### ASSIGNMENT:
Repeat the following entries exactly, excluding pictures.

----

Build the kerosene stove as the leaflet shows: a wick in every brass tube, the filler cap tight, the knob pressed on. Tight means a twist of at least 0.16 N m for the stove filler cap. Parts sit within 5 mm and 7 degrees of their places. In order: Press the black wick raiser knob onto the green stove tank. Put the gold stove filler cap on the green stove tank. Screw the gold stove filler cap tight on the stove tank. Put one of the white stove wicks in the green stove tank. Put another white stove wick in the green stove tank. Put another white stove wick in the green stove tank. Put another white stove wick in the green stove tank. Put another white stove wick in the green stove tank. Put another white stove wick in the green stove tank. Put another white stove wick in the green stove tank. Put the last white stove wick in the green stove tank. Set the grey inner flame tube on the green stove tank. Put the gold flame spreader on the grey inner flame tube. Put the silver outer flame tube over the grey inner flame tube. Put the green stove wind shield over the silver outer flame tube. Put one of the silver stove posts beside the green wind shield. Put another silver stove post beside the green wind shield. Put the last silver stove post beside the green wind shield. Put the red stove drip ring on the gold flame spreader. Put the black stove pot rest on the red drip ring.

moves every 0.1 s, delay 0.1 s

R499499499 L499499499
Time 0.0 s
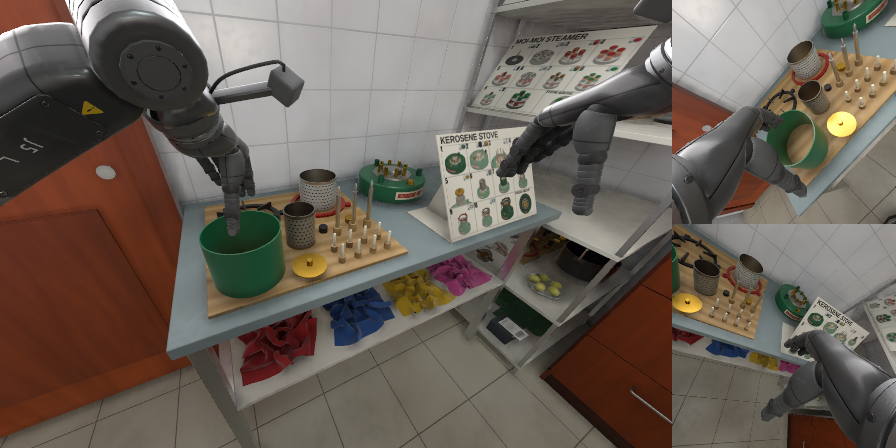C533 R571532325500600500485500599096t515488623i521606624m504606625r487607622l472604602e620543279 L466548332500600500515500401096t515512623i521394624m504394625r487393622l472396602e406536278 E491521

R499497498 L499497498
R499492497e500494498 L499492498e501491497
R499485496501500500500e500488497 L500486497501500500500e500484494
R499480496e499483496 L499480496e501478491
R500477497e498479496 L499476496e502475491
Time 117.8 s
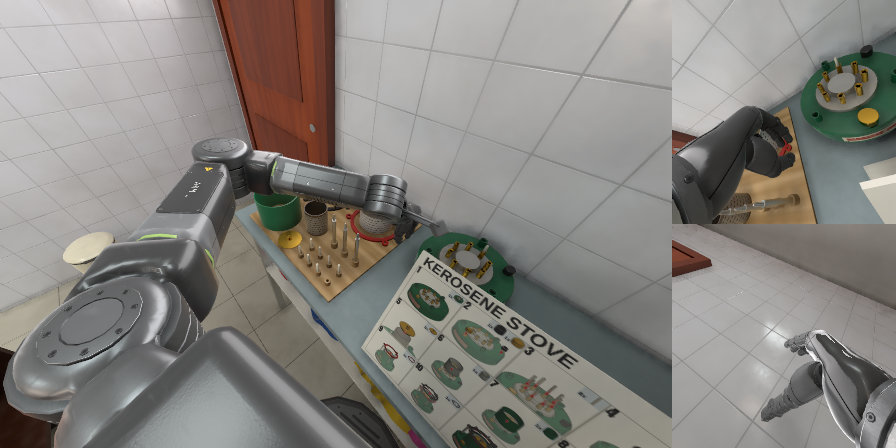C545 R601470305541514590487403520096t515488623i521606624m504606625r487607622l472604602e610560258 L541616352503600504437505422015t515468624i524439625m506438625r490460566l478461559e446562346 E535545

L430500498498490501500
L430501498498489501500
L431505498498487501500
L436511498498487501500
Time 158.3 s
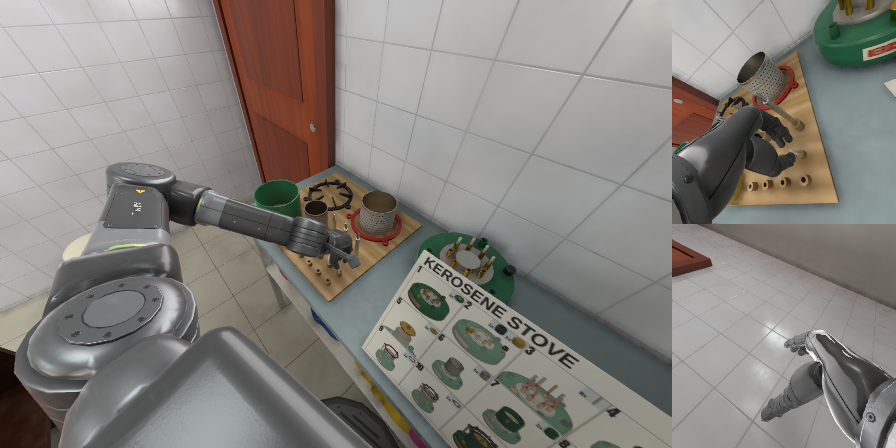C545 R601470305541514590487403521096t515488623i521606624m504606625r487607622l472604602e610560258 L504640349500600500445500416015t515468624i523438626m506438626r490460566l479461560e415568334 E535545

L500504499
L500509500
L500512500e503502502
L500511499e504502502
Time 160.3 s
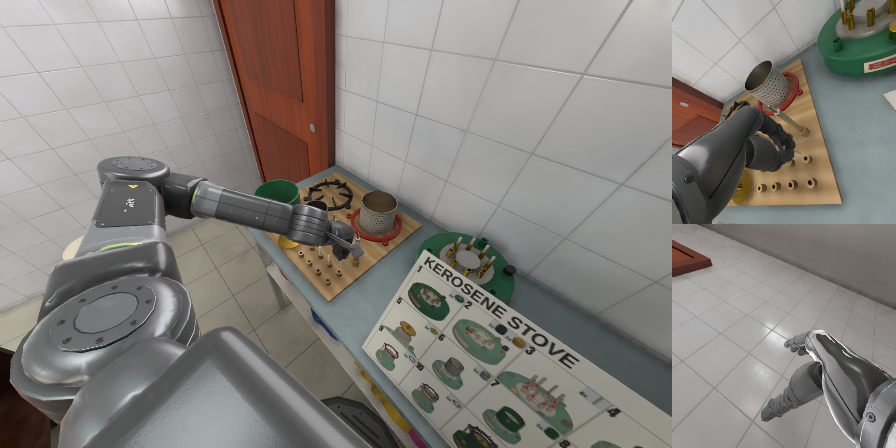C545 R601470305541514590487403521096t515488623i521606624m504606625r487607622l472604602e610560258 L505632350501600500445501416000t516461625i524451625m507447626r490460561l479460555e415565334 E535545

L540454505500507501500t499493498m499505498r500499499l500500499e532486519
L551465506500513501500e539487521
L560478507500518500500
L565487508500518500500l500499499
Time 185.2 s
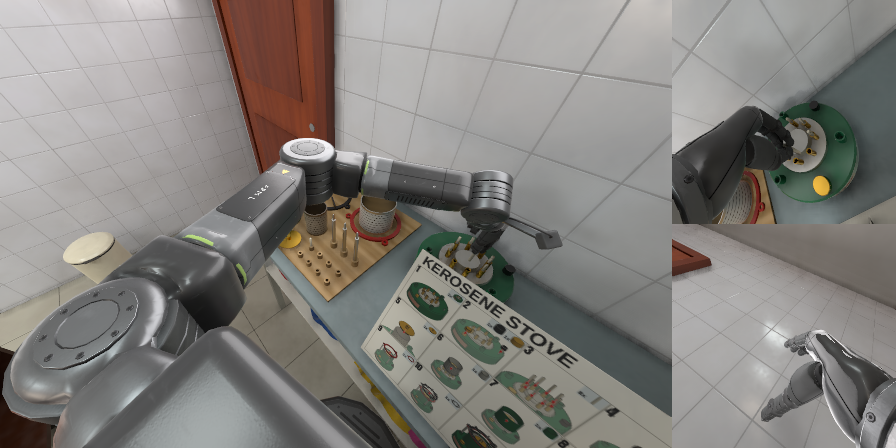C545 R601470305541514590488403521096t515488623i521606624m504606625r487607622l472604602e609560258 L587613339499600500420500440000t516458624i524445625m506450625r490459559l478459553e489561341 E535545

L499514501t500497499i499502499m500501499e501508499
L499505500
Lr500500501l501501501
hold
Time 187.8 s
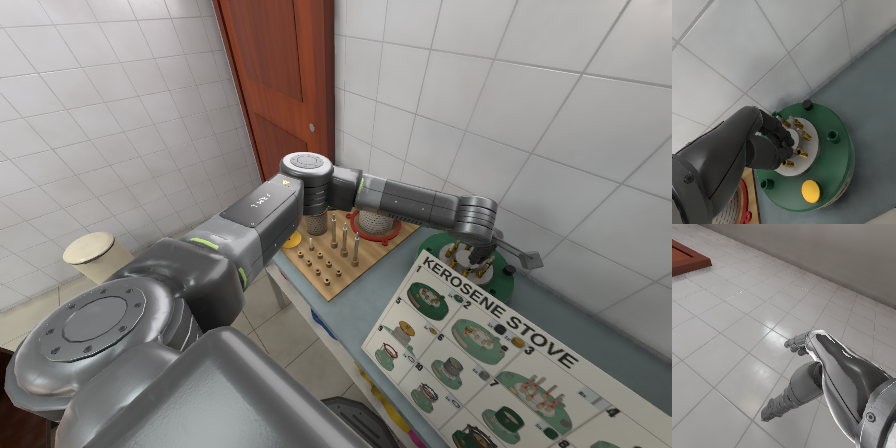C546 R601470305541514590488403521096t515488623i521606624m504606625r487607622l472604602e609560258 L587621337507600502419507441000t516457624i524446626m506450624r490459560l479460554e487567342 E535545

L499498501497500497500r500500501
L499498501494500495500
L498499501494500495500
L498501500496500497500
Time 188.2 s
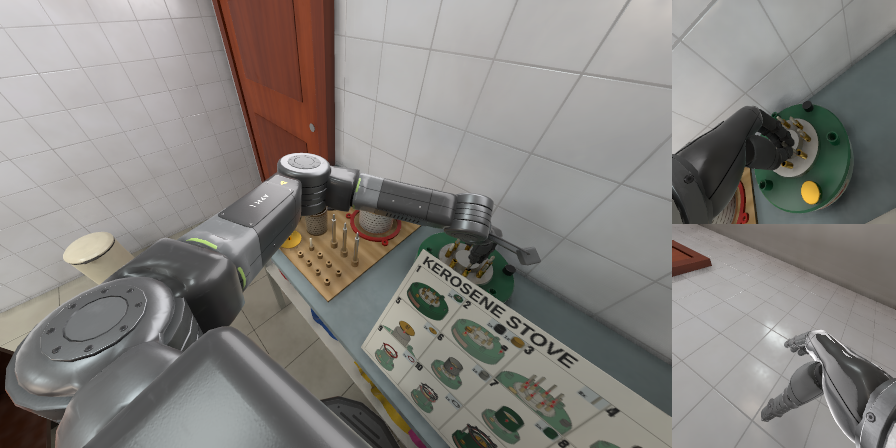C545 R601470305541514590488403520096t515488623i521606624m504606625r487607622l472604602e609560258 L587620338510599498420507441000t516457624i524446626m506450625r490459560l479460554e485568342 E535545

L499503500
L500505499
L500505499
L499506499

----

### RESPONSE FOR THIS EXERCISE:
Build the kerosene stove as the leaflet shows: a wick in every brass tube, the filler cap tight, the knob pressed on. Tight means a twist of at least 0.16 N m for the stove filler cap. Parts sit within 5 mm and 7 degrees of their places. In order: Press the black wick raiser knob onto the green stove tank. Put the gold stove filler cap on the green stove tank. Screw the gold stove filler cap tight on the stove tank. Put one of the white stove wicks in the green stove tank. Put another white stove wick in the green stove tank. Put another white stove wick in the green stove tank. Put another white stove wick in the green stove tank. Put another white stove wick in the green stove tank. Put another white stove wick in the green stove tank. Put another white stove wick in the green stove tank. Put the last white stove wick in the green stove tank. Set the grey inner flame tube on the green stove tank. Put the gold flame spreader on the grey inner flame tube. Put the silver outer flame tube over the grey inner flame tube. Put the green stove wind shield over the silver outer flame tube. Put one of the silver stove posts beside the green wind shield. Put another silver stove post beside the green wind shield. Put the last silver stove post beside the green wind shield. Put the red stove drip ring on the gold flame spreader. Put the black stove pot rest on the red drip ring.

moves every 0.1 s, delay 0.1 s

R499499499 L499499499
Time 0.0 s
C533 R571532325500600500485500599096t515488623i521606624m504606625r487607622l472604602e620543279 L466548332500600500515500401096t515512623i521394624m504394625r487393622l472396602e406536278 E491521

R499497498 L499497498
R499492497e500494498 L499492498e501491497
R499485496501500500500e500488497 L500486497501500500500e500484494
R499480496e499483496 L499480496e501478491
R500477497e498479496 L499476496e502475491
Time 117.8 s
C545 R601470305541514590487403520096t515488623i521606624m504606625r487607622l472604602e610560258 L541616352503600504437505422015t515468624i524439625m506438625r490460566l478461559e446562346 E535545

L430500498498490501500
L430501498498489501500
L431505498498487501500
L436511498498487501500
Time 158.3 s
C545 R601470305541514590487403521096t515488623i521606624m504606625r487607622l472604602e610560258 L504640349500600500445500416015t515468624i523438626m506438626r490460566l479461560e415568334 E535545

L500504499
L500509500
L500512500e503502502
L500511499e504502502
Time 160.3 s
C545 R601470305541514590487403521096t515488623i521606624m504606625r487607622l472604602e610560258 L505632350501600500445501416000t516461625i524451625m507447626r490460561l479460555e415565334 E535545

L540454505500507501500t499493498m499505498r500499499l500500499e532486519
L551465506500513501500e539487521
L560478507500518500500
L565487508500518500500l500499499
Time 185.2 s
C545 R601470305541514590488403521096t515488623i521606624m504606625r487607622l472604602e609560258 L587613339499600500420500440000t516458624i524445625m506450625r490459559l478459553e489561341 E535545

L499514501t500497499i499502499m500501499e501508499
L499505500
Lr500500501l501501501
hold
Time 187.8 s
C546 R601470305541514590488403521096t515488623i521606624m504606625r487607622l472604602e609560258 L587621337507600502419507441000t516457624i524446626m506450624r490459560l479460554e487567342 E535545

L499498501497500497500r500500501
L499498501494500495500
L498499501494500495500
L498501500496500497500
Time 188.2 s
C545 R601470305541514590488403520096t515488623i521606624m504606625r487607622l472604602e609560258 L587620338510599498420507441000t516457624i524446626m506450625r490459560l479460554e485568342 E535545

L499503500
L500505499
L500505499
L499506499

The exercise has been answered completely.